Work, You Big Baby!

Every artist and writer I know claims to work in their sleep. I do all the time. Jasper Johns famously said, “One night I dreamed that I painted a large American flag, and the next morning I got up and I went out and bought the materials to begin it.” Just think: You might have been given a whole career in your dreams and not heeded it! It doesn’t matter how scared you are; everyone is scared. Work, you big baby! Work is the only thing that banishes the curse of fear.

JERRY SALTZ

First Readers

I think writers need tolerant people around them. They’re prickly and strange and needy, yet they demand to be left alone.

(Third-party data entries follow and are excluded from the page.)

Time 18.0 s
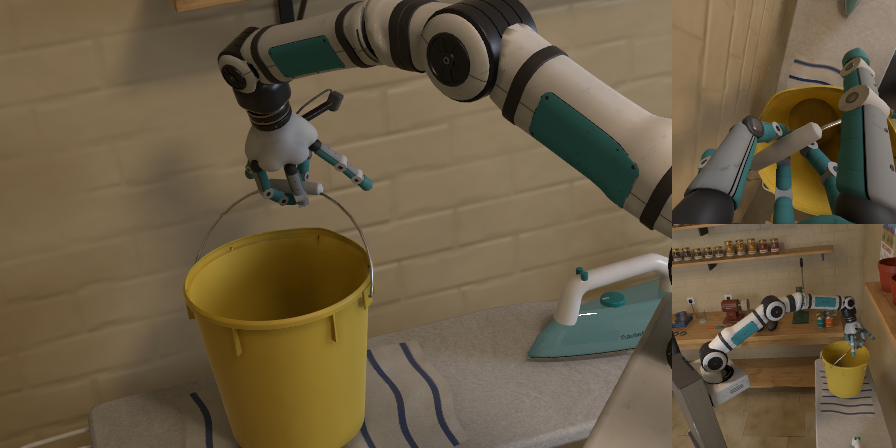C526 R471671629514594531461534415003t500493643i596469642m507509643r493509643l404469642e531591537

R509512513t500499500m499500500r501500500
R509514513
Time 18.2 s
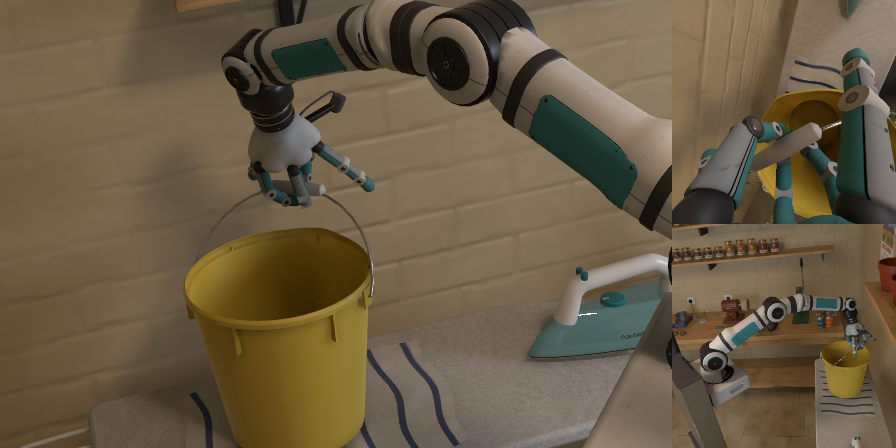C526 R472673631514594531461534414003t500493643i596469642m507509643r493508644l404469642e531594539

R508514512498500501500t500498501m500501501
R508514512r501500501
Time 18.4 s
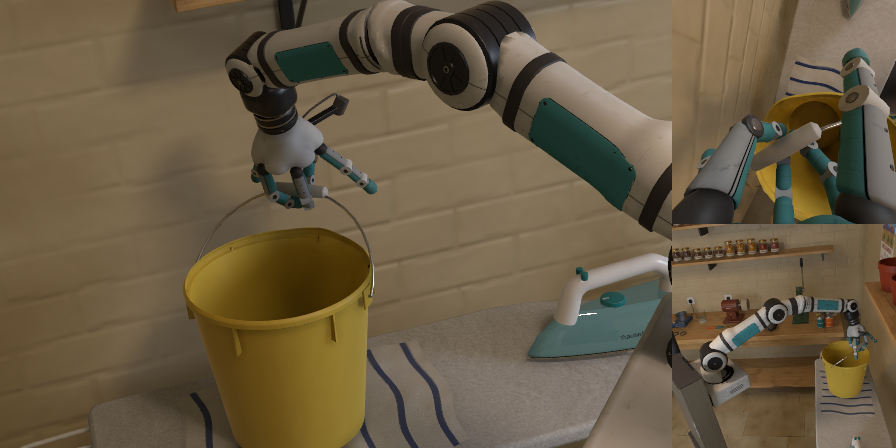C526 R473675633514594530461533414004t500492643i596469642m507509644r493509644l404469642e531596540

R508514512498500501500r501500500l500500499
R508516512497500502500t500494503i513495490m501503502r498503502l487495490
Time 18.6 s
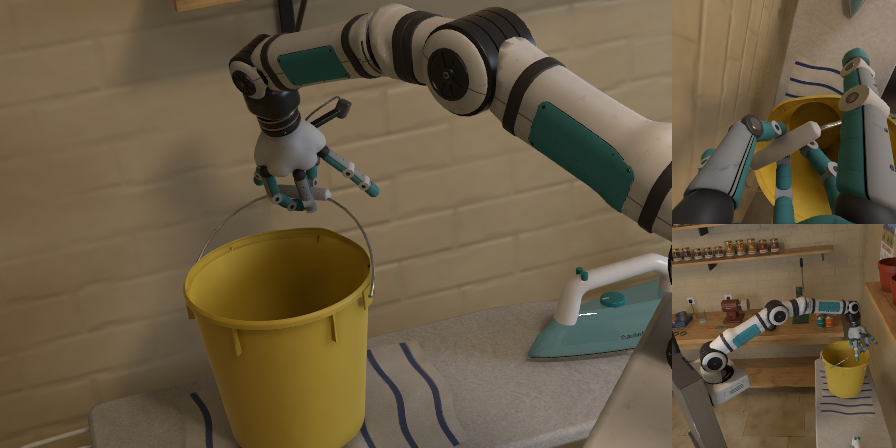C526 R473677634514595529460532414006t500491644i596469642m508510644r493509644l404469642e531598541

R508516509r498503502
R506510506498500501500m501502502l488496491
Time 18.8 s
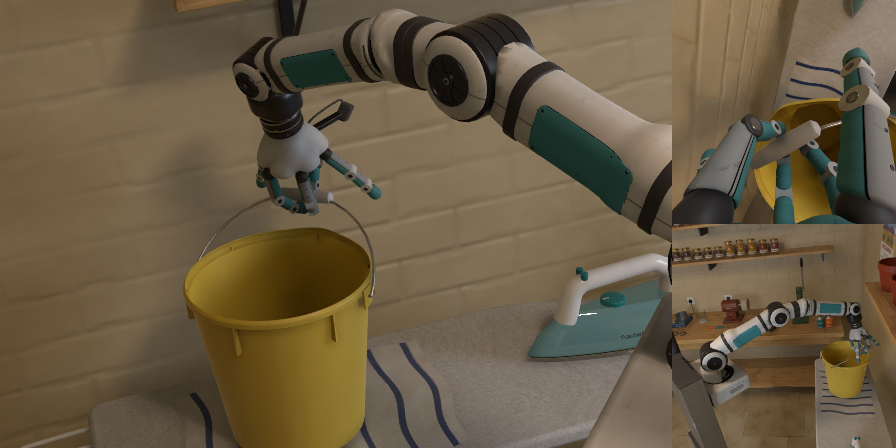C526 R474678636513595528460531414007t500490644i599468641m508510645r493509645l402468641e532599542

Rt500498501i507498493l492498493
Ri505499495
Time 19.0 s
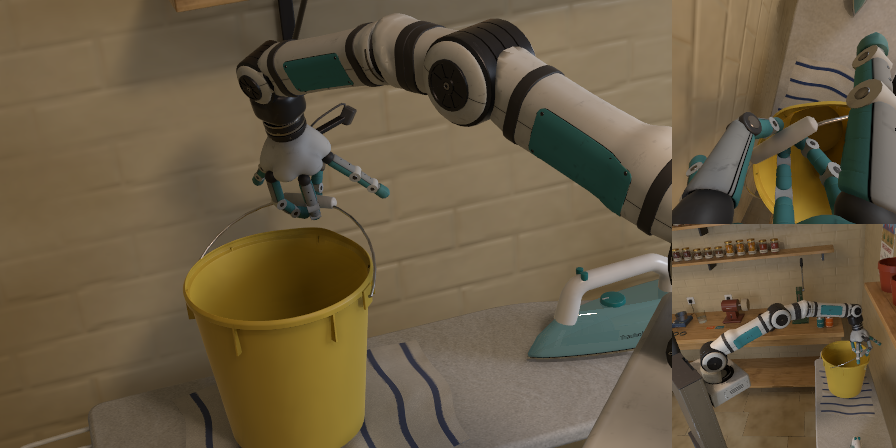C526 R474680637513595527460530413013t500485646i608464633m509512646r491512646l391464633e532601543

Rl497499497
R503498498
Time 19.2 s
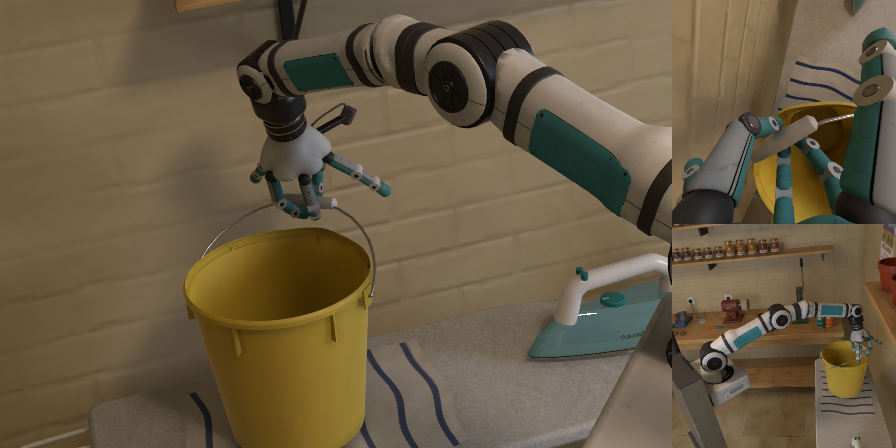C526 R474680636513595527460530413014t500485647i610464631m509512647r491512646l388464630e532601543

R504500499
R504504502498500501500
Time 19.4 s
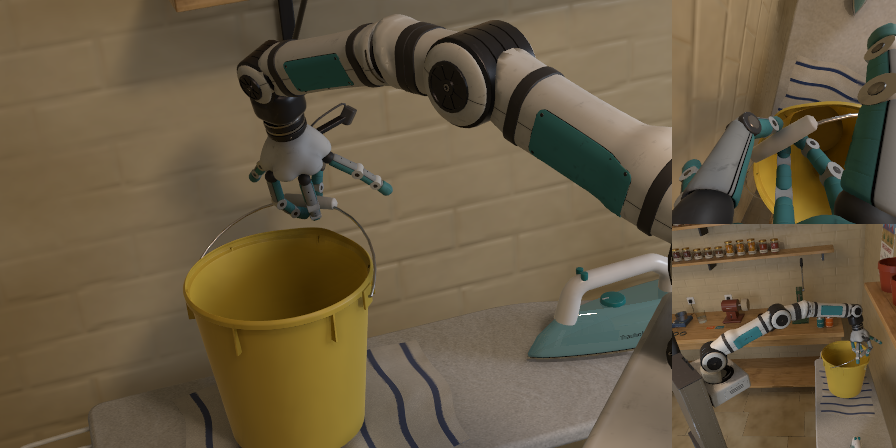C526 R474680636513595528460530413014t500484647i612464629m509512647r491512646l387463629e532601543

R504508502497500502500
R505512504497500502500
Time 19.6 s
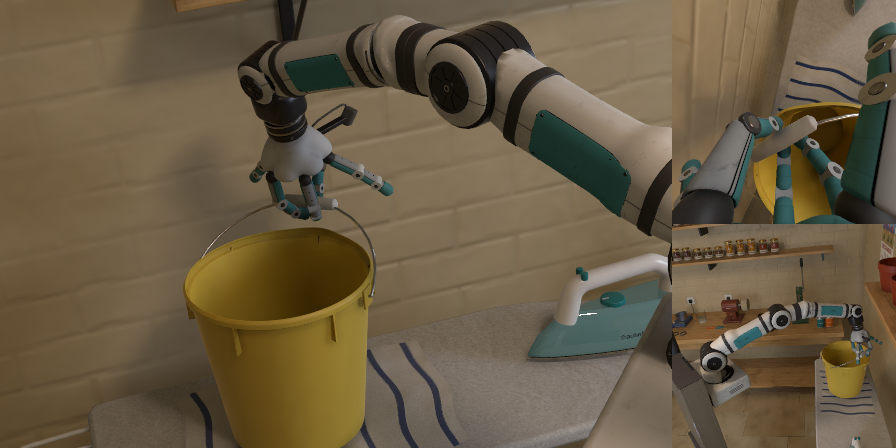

First readers need to be aware of what they’re being asked; it’s mostly for moral support, but any evidence of close reading and real appreciation is welcome to the wretch who feels she’s walking in the dark—it’s as if someone has switched on a light and said, “This way.”

HILARY MANTEL

Flow

Do you know the writer Mihaly Csikszentmihalyi? He’s a Hungarian psychologist who writes about the state of flow. If you’re in a creative state, then essentially things sort of coagulate and you enter a state of hyper­consciousness—you can write for an hour or so, but it only seems like a few minutes because you’re so concentrated on it. I’ve experienced that a lot, which doesn’t mean there’s no frustration, but I don’t really remember the frustration very well. I remember more when the writing comes together. And I’m willing to seek out that coming together. If I get frustrated, I’ll go eat something, I’ll go open another Diet Coke, I’ll go to the barn, I’ll distract myself, and then the parts in my brain that were working click and I get an idea. I read an article about how to learn to play a musical instrument. You practice, practice, practice on Friday, then you walk away. And then when you sit down on Saturday, you’re better. Not only because of all the practice, but also because of the walking away. I’m a firm believer in walking away. 

JANE SMILEY

Creative Procrastination

I think procrastination can be a really helpful creative tool. So when I procrastinate, I try to do it with intention. I'm like, “For the next hour and a half, I'm going to procrastinate.” I think my writing tends to be stronger after that because I'm giving myself the time and the space to ideate and create. When I procrastinate, it’s a lot of going on social media — I love a good meme, so [I’ll look at] Saint Hoax, for example — maybe binge-watching some show or spending time watching funny dog videos on YouTube.

AMANDA GORMAN

Your Ideal Reader

Who’s your ideal reader? Don’t imagine someone who loves your work and gets what you’re trying to do. Imagine the most impatient person you know, the one whose attention is hard to hold onto, the one who says spit it out or get to the point when you’re trying to tell an anecdote. That’s your ideal reader. If you can successfully engage someone like that, you’re probably not cutting yourself any slack in the clarity department, and you’re definitely not cutting yourself any slack in the economy department.

PATRICK RYAN

Central Truth

There is a kind of central truth and if you get the central truth, and the motion of people, then the rest is implied. Henry James talks about this in The Art of Fiction. He writes about a woman writer he knew who ran up the stairs of a little French house in Paris, and on her way up she passed a room with a door open and inside there was a meeting going on of French Huguenots—this was in the nineteenth century—and they were smoking cigarettes and talking. She was only there for half a minute; she paused and then she went on. Two or three years later she wrote a book about the Huguenots, and everything in it, as Henry James said, was absolutely true. She just went from that one moment. Now, I was very careful not to tell my students to only write about what you know, because I couldn’t define what they knew. That’s where the question really begins. How to define what you know. And what she knew and sensed in that second was everything.

PAULA FOX

Screenwriting 101

[The Godfather] was the first time I’d ever written a screenplay, so I didn’t know what I was doing…and it came out right. After I had won two Academy Awards for the first two “Godfathers,” I went out and bought a book on screenwriting because it was sort of off the top of my head and I figured I'd better learn what it’s about. In the first chapter the book said, “study Godfather I, it’s the model of a screenplay.” So I was stuck with the book.

MARIO PUZO

Postpartum Blues

I am never happy with any manuscript I have ever turned in. What counts for me is if I’m not mortified by what gets published. Even in the final book, there will be errors, and it just kills me that they’ll be there until the reprint; hopefully I’m alive when that happens. On the other hand, if I kept a book until I thought it was perfect, it would never be published.